Patients have shared insightful comments about their virtual health assistant interactions. “Our patients at Northwell Health feel that someone is always thinking about them. In a 30 day period, we are able to increase the number of touches by 5-6 contacts”.  Hallie went on to say “we thought that caregivers would be more interested in seeing these digital conversations with mom. We learned some didn’t because ‘she doesn’t live with me’. Several seniors do not want to ‘bother their daughter with this information’. We have also learned that patients who are hard of hearing really like to use the chatbot because it is easier to communicate with the care team”.  

Staff Considerations:  

During the planning stages, panelists feel it is important to educate their staff. They need to feel comfortable with this new digital interaction, understand how to describe it to patients and have a clear picture how this will impact their workflow. Specific considerations include:

Extensive staff education. “We were surprised at the amount of time/education required with our staff. They needed to understand why and what does it mean for them”, admits Hallie.

Devin adds “we train with our staff, demonstrate the app and provide a cheat sheet for reference, which tells about them about our Alexa skill, how to open it, start it, stop it, what you can ask and what it is used for”.

Stage the implementation. “We have limited the roll out of the voice app to 5-10 per week because we did not want to overwhelm our staff at BCH”, explains Devin.

Success Measures & Future Virtual Health Assistants

Later in the year, panelists will be evaluating their program from an experience (patient, staff), operational efficiency and clinical perspective.

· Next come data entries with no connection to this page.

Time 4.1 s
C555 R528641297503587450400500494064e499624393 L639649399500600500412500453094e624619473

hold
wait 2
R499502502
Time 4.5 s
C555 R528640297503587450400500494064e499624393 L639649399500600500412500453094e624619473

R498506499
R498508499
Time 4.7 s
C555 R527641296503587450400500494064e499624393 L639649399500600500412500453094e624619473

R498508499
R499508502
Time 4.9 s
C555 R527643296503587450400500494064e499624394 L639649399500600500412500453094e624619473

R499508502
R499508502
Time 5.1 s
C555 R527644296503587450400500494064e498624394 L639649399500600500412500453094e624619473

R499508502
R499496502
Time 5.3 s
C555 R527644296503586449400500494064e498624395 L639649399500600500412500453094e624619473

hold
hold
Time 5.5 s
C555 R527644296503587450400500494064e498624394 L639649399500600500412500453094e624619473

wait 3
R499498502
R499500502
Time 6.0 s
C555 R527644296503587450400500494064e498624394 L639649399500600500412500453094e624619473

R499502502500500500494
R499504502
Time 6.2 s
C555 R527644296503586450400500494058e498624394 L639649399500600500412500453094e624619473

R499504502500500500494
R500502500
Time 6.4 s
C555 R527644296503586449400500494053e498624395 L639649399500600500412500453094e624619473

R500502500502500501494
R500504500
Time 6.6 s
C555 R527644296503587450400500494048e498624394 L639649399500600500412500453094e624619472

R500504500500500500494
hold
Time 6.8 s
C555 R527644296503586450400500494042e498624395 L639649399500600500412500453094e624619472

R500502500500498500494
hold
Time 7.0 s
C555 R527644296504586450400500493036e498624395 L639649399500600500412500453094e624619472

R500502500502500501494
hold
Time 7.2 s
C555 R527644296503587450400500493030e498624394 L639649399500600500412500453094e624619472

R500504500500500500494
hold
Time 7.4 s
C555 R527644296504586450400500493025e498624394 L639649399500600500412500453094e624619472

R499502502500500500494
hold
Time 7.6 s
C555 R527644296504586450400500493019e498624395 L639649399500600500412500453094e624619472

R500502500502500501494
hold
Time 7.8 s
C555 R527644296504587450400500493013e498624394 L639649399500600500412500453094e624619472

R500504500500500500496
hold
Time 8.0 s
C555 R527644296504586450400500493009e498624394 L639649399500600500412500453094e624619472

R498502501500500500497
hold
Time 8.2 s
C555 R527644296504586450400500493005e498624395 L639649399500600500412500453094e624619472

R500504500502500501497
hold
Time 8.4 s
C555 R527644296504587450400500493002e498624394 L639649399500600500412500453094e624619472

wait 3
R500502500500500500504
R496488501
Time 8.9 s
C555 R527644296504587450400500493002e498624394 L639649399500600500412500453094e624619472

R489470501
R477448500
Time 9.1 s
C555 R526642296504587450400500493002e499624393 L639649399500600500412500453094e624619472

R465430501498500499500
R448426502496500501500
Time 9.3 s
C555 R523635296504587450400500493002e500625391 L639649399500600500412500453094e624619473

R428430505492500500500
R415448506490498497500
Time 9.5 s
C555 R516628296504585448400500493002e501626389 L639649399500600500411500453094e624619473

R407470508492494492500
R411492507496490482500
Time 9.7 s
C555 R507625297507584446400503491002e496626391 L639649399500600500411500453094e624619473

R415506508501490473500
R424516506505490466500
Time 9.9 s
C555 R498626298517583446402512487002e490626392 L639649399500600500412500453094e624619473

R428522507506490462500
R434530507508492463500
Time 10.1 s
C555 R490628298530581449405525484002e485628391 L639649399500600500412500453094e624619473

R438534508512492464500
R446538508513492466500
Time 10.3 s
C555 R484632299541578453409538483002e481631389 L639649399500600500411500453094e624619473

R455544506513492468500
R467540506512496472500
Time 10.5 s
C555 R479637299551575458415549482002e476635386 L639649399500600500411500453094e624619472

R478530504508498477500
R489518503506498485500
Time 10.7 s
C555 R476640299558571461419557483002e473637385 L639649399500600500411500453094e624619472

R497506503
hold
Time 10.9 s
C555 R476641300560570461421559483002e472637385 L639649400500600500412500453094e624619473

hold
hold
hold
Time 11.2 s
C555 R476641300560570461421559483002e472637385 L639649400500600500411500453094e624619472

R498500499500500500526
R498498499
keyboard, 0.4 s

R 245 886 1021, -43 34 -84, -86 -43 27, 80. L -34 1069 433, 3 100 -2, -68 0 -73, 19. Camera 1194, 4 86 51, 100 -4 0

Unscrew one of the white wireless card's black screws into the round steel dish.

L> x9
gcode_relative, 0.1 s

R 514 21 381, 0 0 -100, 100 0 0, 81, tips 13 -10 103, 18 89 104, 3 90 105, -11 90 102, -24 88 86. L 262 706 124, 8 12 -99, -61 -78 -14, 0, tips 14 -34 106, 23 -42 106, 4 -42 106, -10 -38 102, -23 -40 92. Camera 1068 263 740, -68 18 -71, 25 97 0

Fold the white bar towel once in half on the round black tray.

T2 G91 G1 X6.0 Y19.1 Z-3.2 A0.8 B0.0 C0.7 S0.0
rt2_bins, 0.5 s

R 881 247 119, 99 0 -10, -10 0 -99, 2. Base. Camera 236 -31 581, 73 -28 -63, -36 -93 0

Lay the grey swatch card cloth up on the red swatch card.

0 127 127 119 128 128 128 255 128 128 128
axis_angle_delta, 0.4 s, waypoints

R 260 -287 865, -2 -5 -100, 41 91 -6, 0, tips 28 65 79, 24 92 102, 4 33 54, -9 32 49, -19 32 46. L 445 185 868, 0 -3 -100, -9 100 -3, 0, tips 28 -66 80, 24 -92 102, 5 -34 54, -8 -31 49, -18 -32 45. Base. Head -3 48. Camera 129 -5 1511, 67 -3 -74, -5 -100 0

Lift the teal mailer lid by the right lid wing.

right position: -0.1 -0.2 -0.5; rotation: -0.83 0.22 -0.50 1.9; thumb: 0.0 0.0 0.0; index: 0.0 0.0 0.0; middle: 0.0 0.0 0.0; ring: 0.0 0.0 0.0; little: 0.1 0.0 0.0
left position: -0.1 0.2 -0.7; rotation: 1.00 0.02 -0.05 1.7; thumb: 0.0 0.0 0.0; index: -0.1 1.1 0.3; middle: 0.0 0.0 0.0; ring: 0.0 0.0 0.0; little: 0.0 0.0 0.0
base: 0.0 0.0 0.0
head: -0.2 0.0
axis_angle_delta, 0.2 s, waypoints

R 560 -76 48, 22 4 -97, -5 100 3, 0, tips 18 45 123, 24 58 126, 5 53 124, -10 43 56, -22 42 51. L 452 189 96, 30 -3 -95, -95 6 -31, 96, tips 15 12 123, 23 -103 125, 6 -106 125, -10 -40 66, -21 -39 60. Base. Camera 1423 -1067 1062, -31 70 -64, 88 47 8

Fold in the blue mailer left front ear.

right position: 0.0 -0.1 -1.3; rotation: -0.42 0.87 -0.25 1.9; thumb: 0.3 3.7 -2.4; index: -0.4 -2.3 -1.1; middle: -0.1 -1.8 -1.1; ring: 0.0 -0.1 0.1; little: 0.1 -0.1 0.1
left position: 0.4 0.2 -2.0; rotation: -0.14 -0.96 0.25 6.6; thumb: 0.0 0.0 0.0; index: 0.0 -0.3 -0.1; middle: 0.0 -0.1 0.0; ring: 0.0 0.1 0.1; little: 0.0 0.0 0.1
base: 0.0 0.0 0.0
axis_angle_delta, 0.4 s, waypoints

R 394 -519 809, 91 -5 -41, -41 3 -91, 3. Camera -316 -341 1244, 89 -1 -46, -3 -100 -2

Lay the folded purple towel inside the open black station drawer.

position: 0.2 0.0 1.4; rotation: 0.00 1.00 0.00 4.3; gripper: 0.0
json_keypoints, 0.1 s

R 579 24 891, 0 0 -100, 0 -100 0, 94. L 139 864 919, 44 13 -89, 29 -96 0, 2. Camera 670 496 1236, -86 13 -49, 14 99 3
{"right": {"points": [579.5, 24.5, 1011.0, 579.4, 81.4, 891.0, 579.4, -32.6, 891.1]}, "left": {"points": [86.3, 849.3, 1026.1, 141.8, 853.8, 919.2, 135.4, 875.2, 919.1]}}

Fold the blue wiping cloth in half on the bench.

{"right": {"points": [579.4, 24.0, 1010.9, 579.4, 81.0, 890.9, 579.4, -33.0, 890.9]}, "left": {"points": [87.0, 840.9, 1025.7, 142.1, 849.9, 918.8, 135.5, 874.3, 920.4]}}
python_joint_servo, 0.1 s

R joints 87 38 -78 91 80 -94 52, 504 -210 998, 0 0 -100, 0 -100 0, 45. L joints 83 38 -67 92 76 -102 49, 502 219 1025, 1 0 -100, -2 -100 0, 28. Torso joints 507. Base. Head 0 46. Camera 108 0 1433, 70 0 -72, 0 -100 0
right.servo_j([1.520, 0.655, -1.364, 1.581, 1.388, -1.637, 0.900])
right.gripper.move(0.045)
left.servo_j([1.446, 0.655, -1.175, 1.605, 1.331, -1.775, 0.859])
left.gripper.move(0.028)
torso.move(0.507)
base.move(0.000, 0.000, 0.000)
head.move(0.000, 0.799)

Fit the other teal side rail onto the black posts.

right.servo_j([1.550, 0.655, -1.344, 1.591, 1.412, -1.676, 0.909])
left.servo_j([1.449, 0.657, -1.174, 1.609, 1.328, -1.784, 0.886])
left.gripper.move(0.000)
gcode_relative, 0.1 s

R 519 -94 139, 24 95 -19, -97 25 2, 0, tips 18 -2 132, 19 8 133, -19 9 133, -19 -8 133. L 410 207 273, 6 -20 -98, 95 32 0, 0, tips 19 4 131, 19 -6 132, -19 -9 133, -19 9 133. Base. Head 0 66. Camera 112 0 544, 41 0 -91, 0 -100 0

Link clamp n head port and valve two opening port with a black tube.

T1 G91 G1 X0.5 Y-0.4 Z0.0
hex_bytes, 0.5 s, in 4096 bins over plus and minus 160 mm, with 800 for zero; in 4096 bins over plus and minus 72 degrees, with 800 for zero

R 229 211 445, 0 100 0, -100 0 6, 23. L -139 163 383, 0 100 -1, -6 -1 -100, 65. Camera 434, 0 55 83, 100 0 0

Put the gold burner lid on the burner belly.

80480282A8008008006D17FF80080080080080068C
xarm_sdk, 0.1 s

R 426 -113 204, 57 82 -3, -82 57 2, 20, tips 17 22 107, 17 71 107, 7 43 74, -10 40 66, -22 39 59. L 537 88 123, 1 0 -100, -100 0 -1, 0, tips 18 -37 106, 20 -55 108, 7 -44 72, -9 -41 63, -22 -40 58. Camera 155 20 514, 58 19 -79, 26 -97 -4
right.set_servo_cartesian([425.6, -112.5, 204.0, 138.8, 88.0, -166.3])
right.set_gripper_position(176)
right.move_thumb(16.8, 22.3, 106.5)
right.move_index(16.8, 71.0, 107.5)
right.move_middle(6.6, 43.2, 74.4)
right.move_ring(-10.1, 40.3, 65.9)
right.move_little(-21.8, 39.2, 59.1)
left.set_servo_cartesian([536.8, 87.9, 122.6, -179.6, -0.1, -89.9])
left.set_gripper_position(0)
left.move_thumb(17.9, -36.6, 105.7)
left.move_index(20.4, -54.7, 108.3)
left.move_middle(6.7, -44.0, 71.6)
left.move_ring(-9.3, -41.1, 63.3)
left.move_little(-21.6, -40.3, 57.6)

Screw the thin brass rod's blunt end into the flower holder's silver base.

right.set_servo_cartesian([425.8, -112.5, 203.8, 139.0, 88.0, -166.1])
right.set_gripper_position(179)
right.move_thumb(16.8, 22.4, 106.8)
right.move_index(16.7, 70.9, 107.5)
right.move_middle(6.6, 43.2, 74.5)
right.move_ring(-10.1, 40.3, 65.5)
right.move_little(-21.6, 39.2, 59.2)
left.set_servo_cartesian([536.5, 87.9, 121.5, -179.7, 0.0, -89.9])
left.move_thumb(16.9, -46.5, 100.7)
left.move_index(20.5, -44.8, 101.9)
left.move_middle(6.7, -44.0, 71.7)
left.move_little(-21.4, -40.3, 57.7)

“At BCH, we want to see if parents are completing the questions and determining where they drop off so that we can build a better experience”, describes Devin.

“Our virtual health assistant is replacing the manual labor from looking up the nearest lab to calling cancer patients about positive test results”, shares Rich. “As an extension of our care, we expect to decrease the number of follow up in person visits which will free us up to care for more patients”.

“Our staff is seeing the fruits of labor… ‘we don’t have to call him’, ‘we can quickly get to the root of the problem”, adds Hallie.

Panelists expressed the need in the future to capture and place pertinent information from the digital health interaction into the patient’s electronic medical record.

Future Plans: 

Refine conversation based on role. “At Northwell Health, we are talking about tweaking the conversation for the caregiver”, explains Hallie.

Expand languages. “We currently offer our chatbot in English and Spanish but will add other languages”, Hallie shares.  

Add new capabilities. “We plan to add more symptoms to our health assistant to provide more information for our PSA monitoring”, explains Rich.

Extend the Experience. “We are working on expanding the digital conversation from 30 to 90 days so that we have more insight into their receovery”, mentions Hallie.

Connect into Virtual Care. “At BCH, we are thinking about triggering a virtual visit when the parent indicates that she needs to speak with someone”, shares Devin. 

Northwell Health is planning to continuously launch Health Chats across their organization given their strategic investment in ConversaHealth. “We have already launched Health Chats to patients with head and neck cancer and are getting ready to roll out them out in our cardiac surgery department” Hallie concludes.